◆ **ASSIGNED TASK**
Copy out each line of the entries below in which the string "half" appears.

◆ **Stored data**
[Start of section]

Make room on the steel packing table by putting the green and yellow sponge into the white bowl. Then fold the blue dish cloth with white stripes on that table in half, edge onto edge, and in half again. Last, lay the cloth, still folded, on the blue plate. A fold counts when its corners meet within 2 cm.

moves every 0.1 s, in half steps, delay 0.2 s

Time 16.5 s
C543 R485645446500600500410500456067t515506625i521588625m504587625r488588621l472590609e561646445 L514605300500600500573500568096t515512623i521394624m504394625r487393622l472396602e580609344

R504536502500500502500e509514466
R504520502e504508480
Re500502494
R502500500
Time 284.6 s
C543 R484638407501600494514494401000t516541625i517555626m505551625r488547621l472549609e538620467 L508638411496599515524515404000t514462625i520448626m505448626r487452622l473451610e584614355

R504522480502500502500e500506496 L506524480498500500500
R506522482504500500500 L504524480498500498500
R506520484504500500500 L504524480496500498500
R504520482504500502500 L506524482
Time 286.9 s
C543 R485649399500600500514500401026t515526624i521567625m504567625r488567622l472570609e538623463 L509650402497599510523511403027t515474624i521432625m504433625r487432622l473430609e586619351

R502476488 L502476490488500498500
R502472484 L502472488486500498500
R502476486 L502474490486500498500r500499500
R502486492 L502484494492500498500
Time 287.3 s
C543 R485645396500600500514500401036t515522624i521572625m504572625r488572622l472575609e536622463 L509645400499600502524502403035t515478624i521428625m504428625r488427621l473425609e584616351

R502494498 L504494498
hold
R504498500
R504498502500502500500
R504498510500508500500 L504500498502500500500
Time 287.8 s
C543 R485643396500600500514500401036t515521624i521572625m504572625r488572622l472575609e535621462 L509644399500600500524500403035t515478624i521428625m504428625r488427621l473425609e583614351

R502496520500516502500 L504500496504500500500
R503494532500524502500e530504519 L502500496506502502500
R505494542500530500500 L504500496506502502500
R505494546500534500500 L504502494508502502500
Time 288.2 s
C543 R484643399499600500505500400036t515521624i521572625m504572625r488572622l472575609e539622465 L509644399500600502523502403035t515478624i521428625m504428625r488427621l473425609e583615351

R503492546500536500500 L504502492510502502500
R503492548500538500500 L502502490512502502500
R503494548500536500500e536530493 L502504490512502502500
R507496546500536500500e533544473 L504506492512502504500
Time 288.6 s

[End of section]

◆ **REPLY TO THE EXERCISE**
Make room on the steel packing table by putting the green and yellow sponge into the white bowl. Then fold the blue dish cloth with white stripes on that table in half, edge onto edge, and in half again. Last, lay the cloth, still folded, on the blue plate. A fold counts when its corners meet within 2 cm.
moves every 0.1 s, in half steps, delay 0.2 s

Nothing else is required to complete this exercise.